= Ellen D'Oench =

American art historian and curator

Ellen Gates D'Oench

Ellen D'Oench ( Gates; October 2, 1930 – May 22, 2009) was Curator Emerita of the Davison Art Center at Wesleyan University, Connecticut. A Wesleyan graduate magna cum laude, she taught courses on museum studies, the history of prints, and the history of photographs. She curated the Davison Art Center from 1979 until 1998.

==Biography==
Ellen Gates attended Miss Porter's School in Farmington, Connecticut and later, Vassar College, graduating from Wesleyan. She became an expert on the art of Arthur Devis on whom she completed her PhD dissertation at Yale University under the title "Arthur Devis: Master of the Georgian Conversation Piece". In 2011, an exhibition was held at the Davison Art Center titled "Collecting Photographs: Ellen G. D'Oench and the Growth of the Collection". She wrote about and catalogued the work of Robert F. Sheehan's color photography.

==Marriage==
In 1949, Ellen Gates married Russell Grace D'Oench Jr. (1927-2002), a great-great-grandson of businessman W. R. Grace.
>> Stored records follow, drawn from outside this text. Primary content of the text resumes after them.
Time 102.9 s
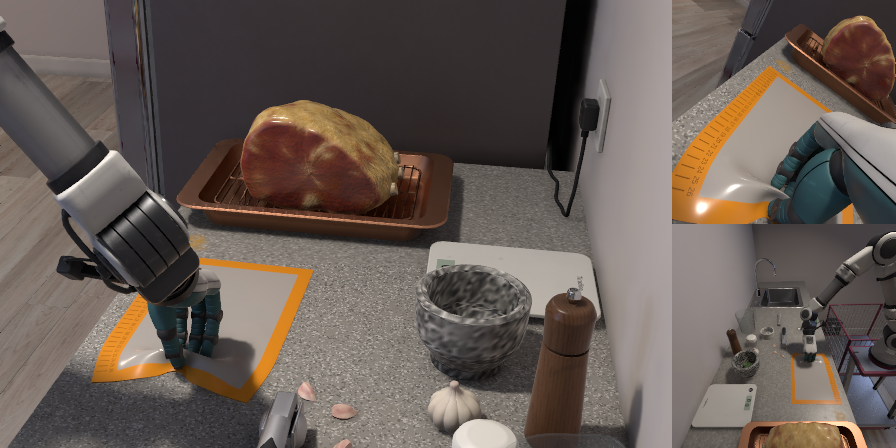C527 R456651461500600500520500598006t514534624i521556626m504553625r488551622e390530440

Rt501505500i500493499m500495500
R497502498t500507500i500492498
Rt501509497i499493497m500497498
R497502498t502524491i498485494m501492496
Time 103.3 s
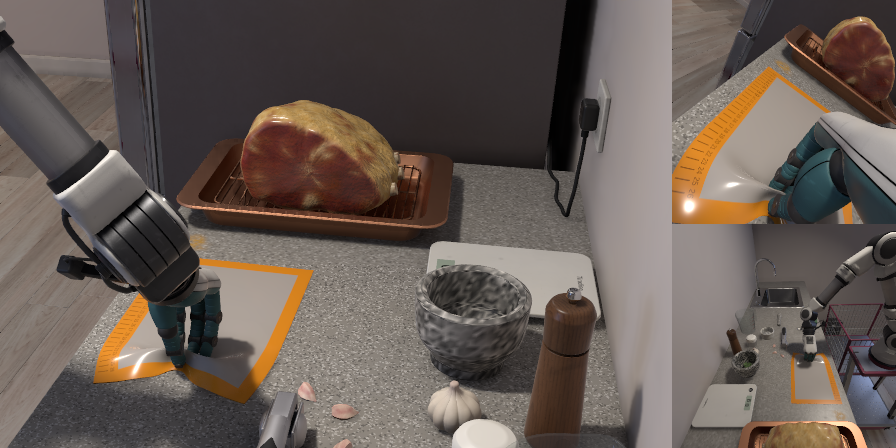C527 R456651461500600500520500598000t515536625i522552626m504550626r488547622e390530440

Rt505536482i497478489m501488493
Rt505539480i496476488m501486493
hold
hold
The couple had four children, one of whom, Jennifer, predeceased her parents.

==Selected publications==
- The conversation piece: Arthur Devis and his contemporaries. Yale University Press, New Haven, 1980. ISBN 0930606280
- Copper into gold: Prints by John Raphael Smith. Yale University Press, New Haven, 1999. ISBN 9780300076301
- "Arthur Devis" in Oxford Dictionary of National Biography, Oxford University Press, Oxford.